If all nodes have the same configuration, the output will be similar to the example below:

[Rhino@host (#0)] getscattercastendpoints
[Consensus] Disk Mapping   : Coherent
[Consensus] Memory Mapping :
      [101] Address  : 192.168.4.103:18000
      [102] Address  : 192.168.4.103:18001
      [103] Address  : 192.168.4.103:18002
      [104] Address  : 192.168.4.103:18003
      [105] Address  : 192.168.4.103:18004
      [106] Address  : 192.168.4.105:18005
      [107] Address  : 192.168.4.105:18006
      [108] Address  : 192.168.4.105:18007
      [109] Address  : 192.168.4.105:18008
      [110] Address  : 192.168.4.105:18009
      [111] Address  : 192.168.4.105:18010

If the node configuration is consistent but does not contain the expected set of nodes, then the missing nodes should be added by running the addscattercastendpoints command.


If the disk mapping differs from the in-memory configuration, then the nodes with the differing configuration are likely to fail when restarted.

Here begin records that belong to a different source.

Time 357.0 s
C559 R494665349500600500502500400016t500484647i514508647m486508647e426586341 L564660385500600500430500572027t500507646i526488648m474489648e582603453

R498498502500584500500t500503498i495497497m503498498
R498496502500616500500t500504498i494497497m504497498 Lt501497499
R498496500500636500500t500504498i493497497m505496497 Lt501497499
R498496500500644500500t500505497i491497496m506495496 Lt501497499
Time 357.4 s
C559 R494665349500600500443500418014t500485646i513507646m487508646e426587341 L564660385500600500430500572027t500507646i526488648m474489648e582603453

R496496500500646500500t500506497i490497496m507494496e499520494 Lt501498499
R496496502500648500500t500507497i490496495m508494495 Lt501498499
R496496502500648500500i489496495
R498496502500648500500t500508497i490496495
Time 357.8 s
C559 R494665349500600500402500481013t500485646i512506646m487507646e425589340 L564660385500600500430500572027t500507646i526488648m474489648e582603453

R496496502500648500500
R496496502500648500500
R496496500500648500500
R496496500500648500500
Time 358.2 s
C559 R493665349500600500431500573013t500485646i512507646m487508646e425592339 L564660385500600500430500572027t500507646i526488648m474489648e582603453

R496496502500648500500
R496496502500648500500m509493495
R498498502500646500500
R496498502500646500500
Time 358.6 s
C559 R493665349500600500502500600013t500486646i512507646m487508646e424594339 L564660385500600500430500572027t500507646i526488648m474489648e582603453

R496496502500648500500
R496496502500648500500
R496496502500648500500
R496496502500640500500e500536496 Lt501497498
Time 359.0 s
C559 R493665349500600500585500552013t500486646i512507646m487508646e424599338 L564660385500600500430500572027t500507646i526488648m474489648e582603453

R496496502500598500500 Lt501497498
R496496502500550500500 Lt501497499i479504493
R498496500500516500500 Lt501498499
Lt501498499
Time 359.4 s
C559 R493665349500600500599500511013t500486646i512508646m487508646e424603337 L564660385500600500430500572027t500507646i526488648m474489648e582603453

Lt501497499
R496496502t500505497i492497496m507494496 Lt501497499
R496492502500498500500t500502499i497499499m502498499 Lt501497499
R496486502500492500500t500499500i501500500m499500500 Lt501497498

An example output where node 101 has a malformed file that will cause a node to fail to reboot is below:

[Rhino@host (#0)] getscattercastendpoints
[101] Disk Mapping   : 192.168.4.103:18001 present twice in endpoints file
[101] Memory Mapping :
      [101] Address  : 192.168.4.103:18000
      [102] Address  : 192.168.4.103:18001
      [103] Address  : 192.168.4.103:18002
      [104] Address  : 192.168.4.103:18003
      [105] Address  : 192.168.4.103:18004
      [106] Address  : 192.168.4.105:18005
      [107] Address  : 192.168.4.105:18006
      [108] Address  : 192.168.4.105:18007
      [109] Address  : 192.168.4.105:18008
      [110] Address  : 192.168.4.105:18009
      [111] Address  : 192.168.4.105:18010

[102] Disk Mapping   : Coherent
[102] Memory Mapping :
      [101] Address  : 192.168.4.103:18000
      [102] Address  : 192.168.4.103:18001
      [103] Address  : 192.168.4.103:18002
      [104] Address  : 192.168.4.103:18003
      [105] Address  : 192.168.4.103:18004
      [106] Address  : 192.168.4.105:18005
      [107] Address  : 192.168.4.105:18006
      [108] Address  : 192.168.4.105:18007
      [109] Address  : 192.168.4.105:18008
      [110] Address  : 192.168.4.105:18009
      [111] Address  : 192.168.4.105:18010
...

If some nodes have a different configuration on disk from the live memory configuration, then copy the scattercast.endpoints file from a node that has matching disk and memory configurations.